Por Janio de Freitas*
A privatização de partes da Petrobras, até deixar apenas o talo, é
um dos poucos itens de política econômica confirmados pelos planejadores
do futuro governo e pelo próprio Jair Bolsonaro, mas outra vez com
dispensa de uma obrigação preliminar. Tal como nos negócios do governo
Fernando Henrique com empresas do Estado.
Por que à época
vender a Vale, de alta lucratividade e, portanto, de dupla contribuição
para os cofres públicos, em impostos e em rentabilidade de acionista?
Não foi dito ao país. E o destino prometido para o resultado da venda
era falso, jamais se informando ao país o fim dado à dinheirama.
A ideia de esquartejar a Petrobras não é nova. Subiu à tona nas águas
da Lava Jato e começou a se efetivar na ilusória salvação que Michel
Temer impôs à empresa. A BR Distribuidora e as refinarias, agora citadas
para iniciar a privatização das mutilações, são duas minas de lucros.
Equipadas, organizadas, com matéria-prima e clientela garantidas, sem
exigir investimento algum, não pedem mais do que a atividade atual para
produzir altos lucros. Não dão motivo para sua venda.
A Petrobras
as perderá com motivos para mantê-las. A rentabilidade da distribuidora
e das refinarias deu forte contribuição às montanhas de recursos
financeiros necessários à prospecção e à exploração do pré-sal.

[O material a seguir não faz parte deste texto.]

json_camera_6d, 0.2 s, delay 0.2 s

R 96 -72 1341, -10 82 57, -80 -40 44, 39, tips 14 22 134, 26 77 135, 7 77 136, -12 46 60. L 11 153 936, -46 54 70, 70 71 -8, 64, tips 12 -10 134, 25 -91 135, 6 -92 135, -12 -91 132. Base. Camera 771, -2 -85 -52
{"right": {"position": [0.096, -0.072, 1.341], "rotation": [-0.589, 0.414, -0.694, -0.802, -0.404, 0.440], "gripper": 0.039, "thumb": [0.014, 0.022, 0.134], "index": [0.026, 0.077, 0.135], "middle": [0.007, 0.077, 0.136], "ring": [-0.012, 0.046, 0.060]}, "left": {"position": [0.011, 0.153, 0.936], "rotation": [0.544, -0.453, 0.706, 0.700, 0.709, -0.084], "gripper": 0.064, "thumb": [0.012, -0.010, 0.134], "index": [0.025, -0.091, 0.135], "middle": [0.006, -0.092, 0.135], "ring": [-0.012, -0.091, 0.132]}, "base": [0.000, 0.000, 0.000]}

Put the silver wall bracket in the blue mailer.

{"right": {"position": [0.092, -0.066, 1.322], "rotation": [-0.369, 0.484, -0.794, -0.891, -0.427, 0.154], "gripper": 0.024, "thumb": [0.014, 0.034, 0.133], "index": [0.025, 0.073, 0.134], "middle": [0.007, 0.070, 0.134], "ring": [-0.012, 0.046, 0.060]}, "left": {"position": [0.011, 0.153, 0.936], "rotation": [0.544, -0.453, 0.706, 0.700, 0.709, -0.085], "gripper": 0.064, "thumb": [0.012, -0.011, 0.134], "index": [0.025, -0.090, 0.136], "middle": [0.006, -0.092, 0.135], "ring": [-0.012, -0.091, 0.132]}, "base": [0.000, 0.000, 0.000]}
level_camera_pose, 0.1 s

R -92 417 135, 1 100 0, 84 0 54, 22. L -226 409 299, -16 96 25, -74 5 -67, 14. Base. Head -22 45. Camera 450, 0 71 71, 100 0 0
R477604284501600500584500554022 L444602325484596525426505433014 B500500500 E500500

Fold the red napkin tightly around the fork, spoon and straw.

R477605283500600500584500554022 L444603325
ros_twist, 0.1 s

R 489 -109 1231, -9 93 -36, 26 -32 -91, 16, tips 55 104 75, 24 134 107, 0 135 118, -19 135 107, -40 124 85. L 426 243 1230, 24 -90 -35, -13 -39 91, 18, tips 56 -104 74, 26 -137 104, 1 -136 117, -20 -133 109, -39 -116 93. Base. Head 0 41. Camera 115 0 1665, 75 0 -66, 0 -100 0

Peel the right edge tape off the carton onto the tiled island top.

Reprimido no seu "tudo vai ser privatizado" —em resposta como candidato
sobre o futuro da Petrobras—, Bolsonaro diz que "a empresa vai se
dedicar só à produção de mais petróleo". Mas depois de perder duas
fontes dos recursos necessários a tal objetivo. E os cofres públicos
deixam de receber os lucros do Estado como acionista da Petrobras e suas
subsidiárias.
A sanha das privatizações, imposta pelo
neoliberalismo e seu "capitalismo financeiro", já postos sob acusações
graves por danos a muitos povos, tem muito o que privatizar, ou mesmo
fechar, antes de suprimir fontes de recursos adicionais para a carente
administração pública.
Ainda assim, voltados para um lado, os
neoliberais gritam pelo corte de gastos, por falta de recursos;
viram-se, e berram pela extinção de fontes de recursos. Não é de
economia, sua pretensa especialidade, que estão falando. É de política,
de necessidades da população, de objetivos do país —e de interesses de
grupos nacionais e internacionais.
Chegar ao governo, seja por
eleição ou nomeação, não autoriza a pensar e conduzir-se como novo
possuidor do que, sob a guarda do Estado, continua a ser patrimônio
público. No Brasil essa noção, fraca no passado remoto, esvaiu-se por
completo em nosso tempo.
Meia dúzia de governantes e
planejadores decidem à vontade a destinação de patrimônios, vitais
tantos deles, que custaram sacrifícios, esforços e muito tempo às
gerações.
É o caso do conhecimento e das riquezas alcançadas
pela Petrobras. E de certa paz, mantida à distância a ferocidade das
ambições e disputas dos grupos magnatas do petróleo.
Integrados
na brava campanha "O petróleo é nosso", que teve o Clube Militar como
sua fortaleza, os militares foram decisivos para a existência da
Petrobras e, daí, para a potência petrolífera que o Brasil é hoje. Não é
irônico que sejam militares a ameaçar a existência da Petrobras e mesmo
a riqueza petrolífera do pré-sal.
*Jornalista - publicado originalmente no jornal Folha de S. Paulo.